Солнце палило вовсю. Для магии требовалась ночь, мерцающая в темноте свеча, а не слепящая лавина света. Отбросив щепку, Виола завздыхала от жары. Ботинки, куртку, юбку и платок она сняла сразу, но все равно на ней осталось больше одежды, чем на других отдыхающих. Старинная нижняя юбочка и совершенно не подходящий к ней корсаж с длинным рукавом – манерные, с оборочками, с ажурной вышивкой, купленные в секонд-хенде. Виола этого знать не могла, но нижняя юбочка некогда принадлежала умершей от чахотки продавщице, которая была бы потрясена и возмущена, что на пляже в Девоне ее нижнее белье выставляют на всеобщее обозрение.

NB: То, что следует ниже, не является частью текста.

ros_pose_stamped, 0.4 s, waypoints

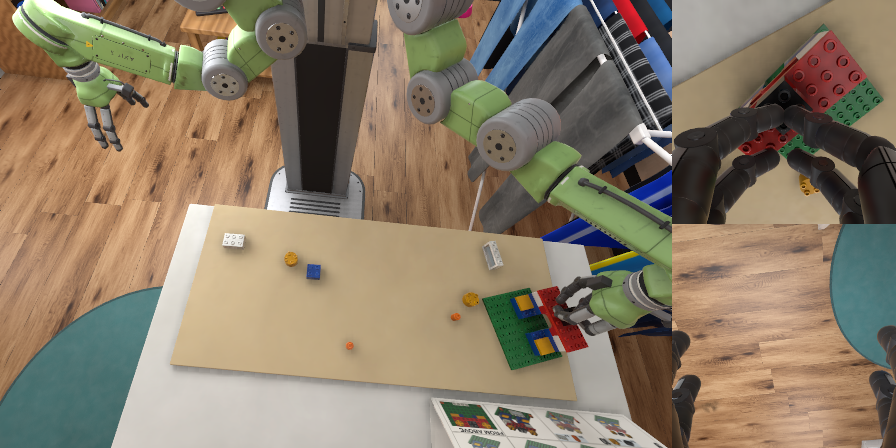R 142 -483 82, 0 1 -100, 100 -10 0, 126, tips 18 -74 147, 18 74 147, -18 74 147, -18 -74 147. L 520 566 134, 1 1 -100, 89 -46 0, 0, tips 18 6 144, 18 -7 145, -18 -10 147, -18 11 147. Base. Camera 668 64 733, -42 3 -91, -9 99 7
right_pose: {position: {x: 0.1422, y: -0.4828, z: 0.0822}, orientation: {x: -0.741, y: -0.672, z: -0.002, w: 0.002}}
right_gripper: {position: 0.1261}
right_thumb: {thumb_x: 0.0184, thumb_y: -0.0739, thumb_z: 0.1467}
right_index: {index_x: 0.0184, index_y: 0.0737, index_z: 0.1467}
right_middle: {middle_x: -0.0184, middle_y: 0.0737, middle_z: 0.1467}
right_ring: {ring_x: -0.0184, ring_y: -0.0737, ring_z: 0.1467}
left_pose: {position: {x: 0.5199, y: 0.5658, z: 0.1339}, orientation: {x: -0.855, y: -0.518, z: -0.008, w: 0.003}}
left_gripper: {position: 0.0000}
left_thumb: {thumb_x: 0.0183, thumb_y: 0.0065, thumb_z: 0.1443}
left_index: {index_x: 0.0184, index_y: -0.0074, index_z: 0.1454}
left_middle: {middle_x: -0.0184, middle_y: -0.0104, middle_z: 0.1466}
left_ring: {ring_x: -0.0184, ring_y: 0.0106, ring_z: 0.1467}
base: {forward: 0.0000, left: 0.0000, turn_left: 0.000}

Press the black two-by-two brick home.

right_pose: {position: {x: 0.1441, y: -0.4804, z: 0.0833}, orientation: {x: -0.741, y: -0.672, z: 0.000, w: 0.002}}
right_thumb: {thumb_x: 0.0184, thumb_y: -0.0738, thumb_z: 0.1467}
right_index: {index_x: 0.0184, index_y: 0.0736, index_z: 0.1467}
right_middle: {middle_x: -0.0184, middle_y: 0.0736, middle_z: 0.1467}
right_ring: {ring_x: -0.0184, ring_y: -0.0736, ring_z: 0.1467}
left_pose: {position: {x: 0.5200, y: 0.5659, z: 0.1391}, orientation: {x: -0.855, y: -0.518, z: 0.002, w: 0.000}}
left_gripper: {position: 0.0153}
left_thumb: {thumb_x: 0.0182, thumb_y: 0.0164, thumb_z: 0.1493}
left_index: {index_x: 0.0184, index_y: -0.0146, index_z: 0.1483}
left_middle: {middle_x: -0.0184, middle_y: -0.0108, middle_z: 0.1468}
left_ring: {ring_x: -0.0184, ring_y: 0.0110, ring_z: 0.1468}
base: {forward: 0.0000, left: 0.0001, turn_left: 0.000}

Виоле надоело вглядываться в морские дали; она свернула очередную самокрутку. Пляжи вызывали у нее отвращение. В детстве, когда у них еще была настоящая семья, ее каждое лето вывозили на летний отдых – туда, где непременно был холодный, сырой пляж. Для Виолы – ад кромешный. Не иначе как это было отцовское решение. Мама наверняка предпочла бы теплые, солнечные края, где можно понежиться, но в отце говорило какое-то пуританство, твердившее, что ребенку полезен берег Северного моря. Виола яростно затянулась самокруткой. Ее детство было изуродовано отцовской правильностью. Она легла на песок, уставилась в безоблачное небо и задумалась о своей невыносимо скучной жизни. Но и это ей вскоре наскучило: она села и достала из бездонного рюкзака книгу.

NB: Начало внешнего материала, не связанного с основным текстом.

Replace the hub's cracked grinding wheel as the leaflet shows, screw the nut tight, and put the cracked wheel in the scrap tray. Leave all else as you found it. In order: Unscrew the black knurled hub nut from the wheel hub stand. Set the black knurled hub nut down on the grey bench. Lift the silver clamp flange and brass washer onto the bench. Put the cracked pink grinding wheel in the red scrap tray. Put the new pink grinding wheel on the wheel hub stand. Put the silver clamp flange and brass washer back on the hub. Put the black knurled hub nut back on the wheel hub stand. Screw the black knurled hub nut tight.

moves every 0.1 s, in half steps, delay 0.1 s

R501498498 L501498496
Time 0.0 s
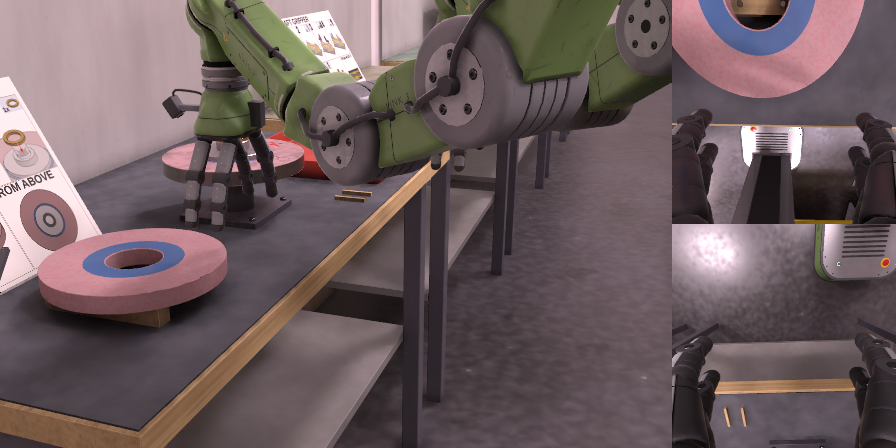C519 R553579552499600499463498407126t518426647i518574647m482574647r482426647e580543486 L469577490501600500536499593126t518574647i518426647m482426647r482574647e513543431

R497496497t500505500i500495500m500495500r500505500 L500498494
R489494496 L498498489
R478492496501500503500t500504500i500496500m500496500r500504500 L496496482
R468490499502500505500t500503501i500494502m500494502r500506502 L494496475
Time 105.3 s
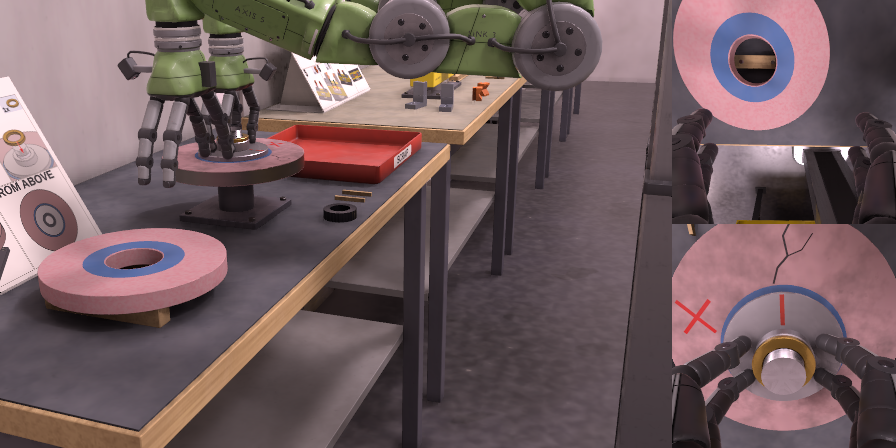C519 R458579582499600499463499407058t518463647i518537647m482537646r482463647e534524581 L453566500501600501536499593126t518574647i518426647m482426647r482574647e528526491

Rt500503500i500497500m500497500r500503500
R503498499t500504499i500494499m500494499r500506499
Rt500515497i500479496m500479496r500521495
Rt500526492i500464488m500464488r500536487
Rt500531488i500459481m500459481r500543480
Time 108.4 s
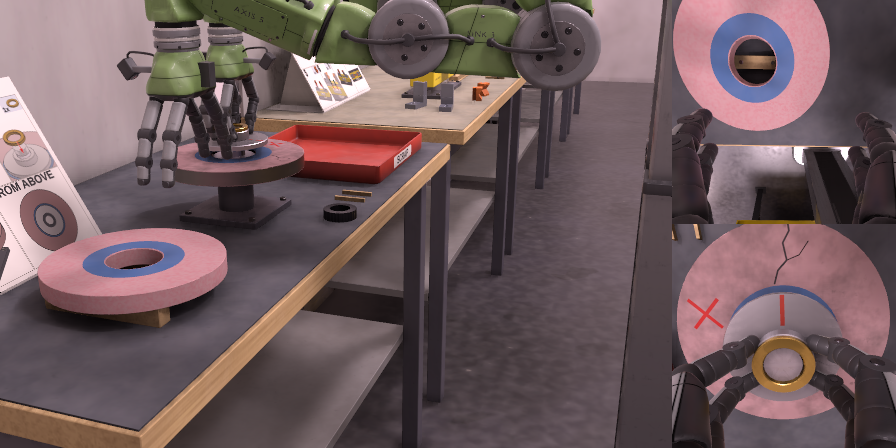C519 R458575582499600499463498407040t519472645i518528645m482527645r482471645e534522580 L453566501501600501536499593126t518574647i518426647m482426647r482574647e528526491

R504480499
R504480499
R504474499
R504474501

Сколько Виола себя помнила, долго обходиться без книги она не могла. Таков удел единственного ребенка в семье. Литература подпитывала ее детские фантазии, внушая, что в один прекрасный день она станет героиней собственной повести. Еще подростком она жила в девятнадцатом веке, бродила по вересковым пустошам с сестрами Бронте, томилась в душных гостиных Джейн Остин. Диккенс был ей сентиментальным другом, Джордж Элиот – строгим. Сейчас Виола перечитывала «Крэнфорд». Элизабет Гаскелл было бы неуютно в Адамовом Акре, где имелось чтение в пределах от Хантера С. Томпсона до сутр Патанджали, между которыми, собственно, почти ничего другого и не было. Сидя на горячем песке, Виола накручивала на палец прядь волос – старая привычка, раздражавшая всех, кроме самой Виолы, – и раскаивалась, что в университете валяла дурака, связалась с Домиником и пристрастилась к травке. А ведь могла бы уже преподавать. До профессора дорасти. Солнце жгло ярко-белые страницы Элизабет Гаскелл; Виола чувствовала подступление головной боли. Мама, в сущности, умерла от головной боли.

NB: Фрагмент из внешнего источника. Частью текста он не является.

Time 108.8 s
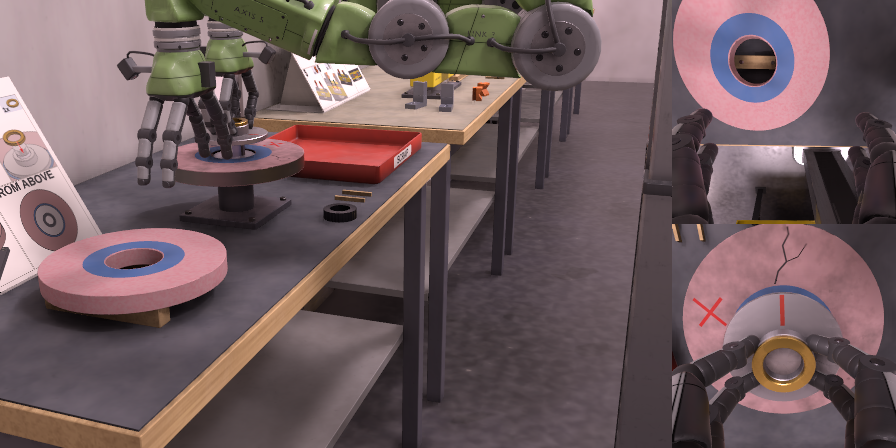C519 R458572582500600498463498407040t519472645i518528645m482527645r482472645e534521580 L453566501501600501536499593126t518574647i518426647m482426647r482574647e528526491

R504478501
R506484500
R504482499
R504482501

Краткое перемирие нарушил Санни, который передумал насчет мандарина, но есть не стал, а запустил им в Берти, что вызвало двусторонние вопли, которые удалось заткнуть только отвлекающим маневром: выдав деньги на мороженое. Тележка мороженщика стояла на променаде; Виола провожала глазами детей, шлепавших по песку, пока не потеряла их из виду. Она закрыла глаза. Пять минут покоя – неужели это слишком?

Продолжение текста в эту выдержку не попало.